Pensando, quanto tempo precisaria V., para ir à Lua?
– Uma fração de segundo.
– Será o tempo para alcançá-‐la. [32]
– Lembre-‐se, doutor, que a distância que nos separa dela equivale a trinta viagens,
ida e volta, de New York a Berlim! – ponderou Bill.
– Não me esqueci, e para seu governo acrescento: a distância poderia conter, lado a
lado, como contas de um colar, trinta esferas do tamanho da Terra.
– Subiremos a tão grande altura? – interrogou Diana, visivelmente assombrada.

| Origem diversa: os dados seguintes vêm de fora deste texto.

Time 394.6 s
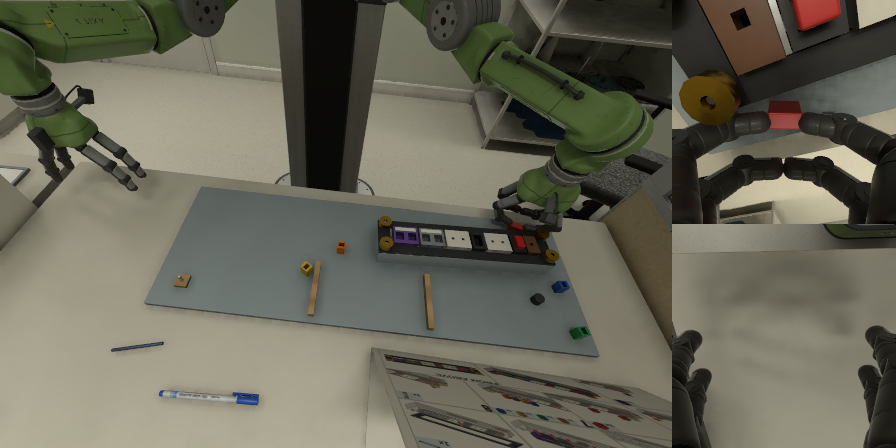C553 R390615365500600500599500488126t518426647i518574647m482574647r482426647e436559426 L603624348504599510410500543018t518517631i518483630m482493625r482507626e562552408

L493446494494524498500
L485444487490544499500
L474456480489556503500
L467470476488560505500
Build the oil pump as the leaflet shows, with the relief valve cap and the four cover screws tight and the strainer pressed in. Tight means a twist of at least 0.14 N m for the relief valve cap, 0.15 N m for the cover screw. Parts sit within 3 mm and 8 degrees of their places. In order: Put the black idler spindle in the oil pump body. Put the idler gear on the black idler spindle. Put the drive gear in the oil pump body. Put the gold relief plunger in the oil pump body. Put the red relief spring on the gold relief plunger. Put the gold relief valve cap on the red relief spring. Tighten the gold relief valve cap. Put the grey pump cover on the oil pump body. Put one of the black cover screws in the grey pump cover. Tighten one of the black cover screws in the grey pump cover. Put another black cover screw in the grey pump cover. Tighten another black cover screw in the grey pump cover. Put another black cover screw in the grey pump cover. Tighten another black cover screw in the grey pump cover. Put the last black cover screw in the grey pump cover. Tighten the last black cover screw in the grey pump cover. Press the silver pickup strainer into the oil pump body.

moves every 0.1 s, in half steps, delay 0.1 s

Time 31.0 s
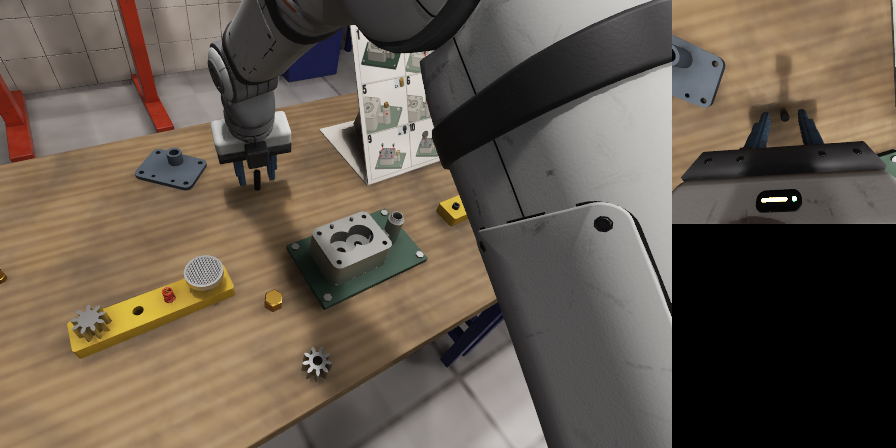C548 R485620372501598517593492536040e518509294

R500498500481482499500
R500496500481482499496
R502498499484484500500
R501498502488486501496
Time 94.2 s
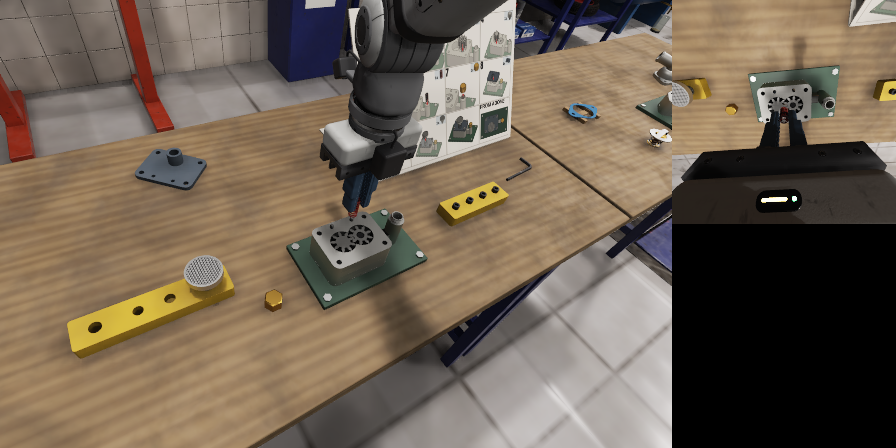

– Não, querida. No grande espaço universal não existe em baixo nem em cima. São
concepções adstritas apenas ao nosso meio. A distância da Terra ao seu satélite varia de
363,310 a 405,530 quilômetros.
Bill e Diana entreolharam-‐se estarrecidos. O Dr. Nherú prosseguiu:
– Faço tais citações a título de curiosidade, porque representam cifras e nada mais.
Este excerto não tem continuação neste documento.